First of all, I derived a minimal testcase from a crash within
stage2 ix86_can_use_return_insn_p(), while compiling stage2 crtend.c.
reglimit would not be properly initialized. The function had been
incorrectly compiled by stage1, so I simplified it as follows. It is
miscompiled on x86 with the current gcc CVS tree, with -O3:
void foo () {}
int main () {
int i;
asm ("" : "=r" (i) : "0" (-1));
asm ("" : "=r" (i) : "0" (i ? 1 : 2));
if (i != 1)
abort();
}
The fact that foo() was needed to trigger the problem indicated that
there was some information propagating from one function to another,
and this shouldn't happen.
Anyway, I spent a lot of time to try to figure out what was wrong.

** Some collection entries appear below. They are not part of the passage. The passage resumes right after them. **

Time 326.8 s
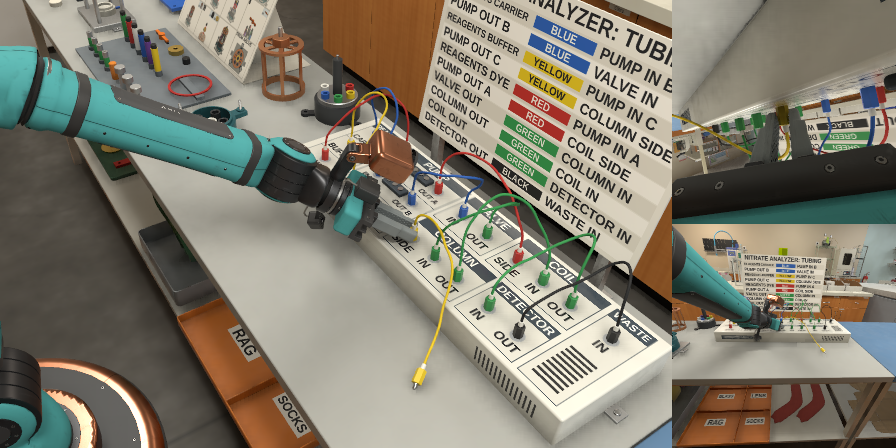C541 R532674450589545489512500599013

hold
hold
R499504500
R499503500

I
found that jump would convert the RTL for (i ? 1 : 2) to something
as follows (this is actually from the flow dump, but it is simpler
than the result of jump, and contains enough information to trigger
the bug):
(insn 39 37 40 (set (reg:CCNO 17 flags)
(compare:CCNO (reg:SI 27)
(const_int 0 [0x0]))) -1 (nil)
(nil))
(insn 40 39 41 (set (subreg:QI (reg:SI 28) 0)

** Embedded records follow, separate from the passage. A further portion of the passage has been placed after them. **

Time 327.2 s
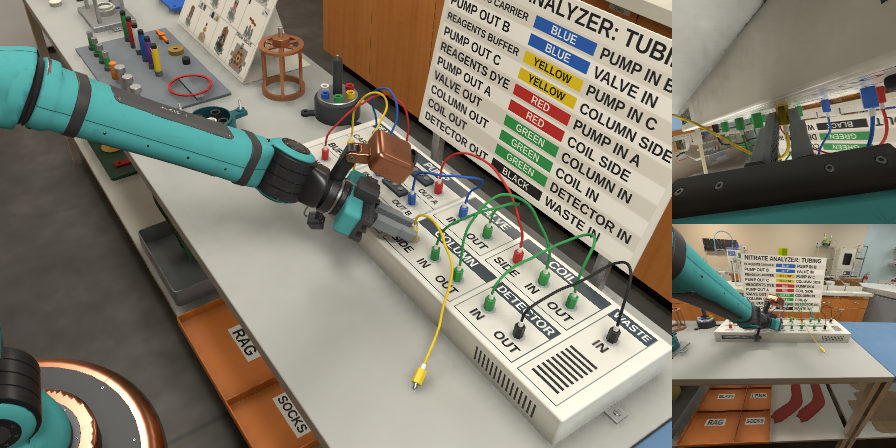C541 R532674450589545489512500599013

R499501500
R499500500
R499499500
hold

(eq:QI (reg:CCNO 17 flags)
(const_int 0 [0x0]))) -1 (nil)
(nil))
(insn 41 40 42 (parallel[
(set (reg:SI 28)
(zero_extend:SI (subreg:QI (reg:SI 28) 0)))
(clobber (reg:CC 17 flags))
] ) -1 (nil)
(nil))
(insn 42 41 44 (parallel[
(set (reg:SI 28)
(plus:SI (reg:SI 28)
(const_int 1 [0x1])))
(clobber (reg:CC 17 flags))
] ) -1 (nil)
(nil))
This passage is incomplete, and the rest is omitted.